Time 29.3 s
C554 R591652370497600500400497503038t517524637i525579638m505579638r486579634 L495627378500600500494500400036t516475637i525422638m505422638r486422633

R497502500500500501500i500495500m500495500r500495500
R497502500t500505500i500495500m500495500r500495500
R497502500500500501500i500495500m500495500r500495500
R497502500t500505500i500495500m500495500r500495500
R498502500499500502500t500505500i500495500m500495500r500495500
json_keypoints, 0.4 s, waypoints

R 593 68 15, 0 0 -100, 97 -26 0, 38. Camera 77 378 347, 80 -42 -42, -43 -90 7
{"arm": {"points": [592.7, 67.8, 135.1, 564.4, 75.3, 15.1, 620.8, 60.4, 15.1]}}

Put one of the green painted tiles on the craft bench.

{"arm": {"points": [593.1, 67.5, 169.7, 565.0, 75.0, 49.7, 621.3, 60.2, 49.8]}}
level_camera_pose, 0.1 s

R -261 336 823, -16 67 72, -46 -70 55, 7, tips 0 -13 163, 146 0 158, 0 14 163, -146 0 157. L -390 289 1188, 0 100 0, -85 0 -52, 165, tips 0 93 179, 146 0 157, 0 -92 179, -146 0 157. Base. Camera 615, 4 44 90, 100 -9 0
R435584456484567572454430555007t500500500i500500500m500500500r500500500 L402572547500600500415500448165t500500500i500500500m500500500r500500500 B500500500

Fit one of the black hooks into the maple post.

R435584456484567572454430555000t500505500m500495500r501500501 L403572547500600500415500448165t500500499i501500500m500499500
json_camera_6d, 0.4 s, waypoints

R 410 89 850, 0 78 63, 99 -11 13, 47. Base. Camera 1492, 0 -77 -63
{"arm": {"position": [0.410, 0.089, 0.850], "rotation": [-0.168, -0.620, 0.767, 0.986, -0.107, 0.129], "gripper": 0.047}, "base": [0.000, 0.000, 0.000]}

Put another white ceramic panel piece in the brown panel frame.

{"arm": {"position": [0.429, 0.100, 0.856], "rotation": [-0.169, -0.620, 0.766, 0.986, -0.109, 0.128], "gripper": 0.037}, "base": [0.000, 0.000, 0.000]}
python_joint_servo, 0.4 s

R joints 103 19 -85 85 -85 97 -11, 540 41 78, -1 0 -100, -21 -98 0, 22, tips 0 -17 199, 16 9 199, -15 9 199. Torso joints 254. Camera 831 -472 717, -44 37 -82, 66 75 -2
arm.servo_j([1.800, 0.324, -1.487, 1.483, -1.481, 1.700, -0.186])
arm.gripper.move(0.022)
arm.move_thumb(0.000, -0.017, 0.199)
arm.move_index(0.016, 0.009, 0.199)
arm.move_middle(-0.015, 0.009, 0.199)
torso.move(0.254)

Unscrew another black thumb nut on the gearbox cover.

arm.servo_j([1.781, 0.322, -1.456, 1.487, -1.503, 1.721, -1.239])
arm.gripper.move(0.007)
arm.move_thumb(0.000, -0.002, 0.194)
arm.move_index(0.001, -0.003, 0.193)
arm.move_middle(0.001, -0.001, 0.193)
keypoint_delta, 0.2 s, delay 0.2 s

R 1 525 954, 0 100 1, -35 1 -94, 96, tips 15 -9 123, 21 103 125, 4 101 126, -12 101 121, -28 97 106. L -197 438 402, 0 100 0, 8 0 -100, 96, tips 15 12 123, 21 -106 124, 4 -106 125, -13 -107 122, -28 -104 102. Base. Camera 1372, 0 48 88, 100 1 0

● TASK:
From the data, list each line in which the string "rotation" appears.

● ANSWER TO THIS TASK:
{"arm": {"position": [0.410, 0.089, 0.850], "rotation": [-0.168, -0.620, 0.767, 0.986, -0.107, 0.129], "gripper": 0.047}, "base": [0.000, 0.000, 0.000]}
{"arm": {"position": [0.429, 0.100, 0.856], "rotation": [-0.169, -0.620, 0.766, 0.986, -0.109, 0.128], "gripper": 0.037}, "base": [0.000, 0.000, 0.000]}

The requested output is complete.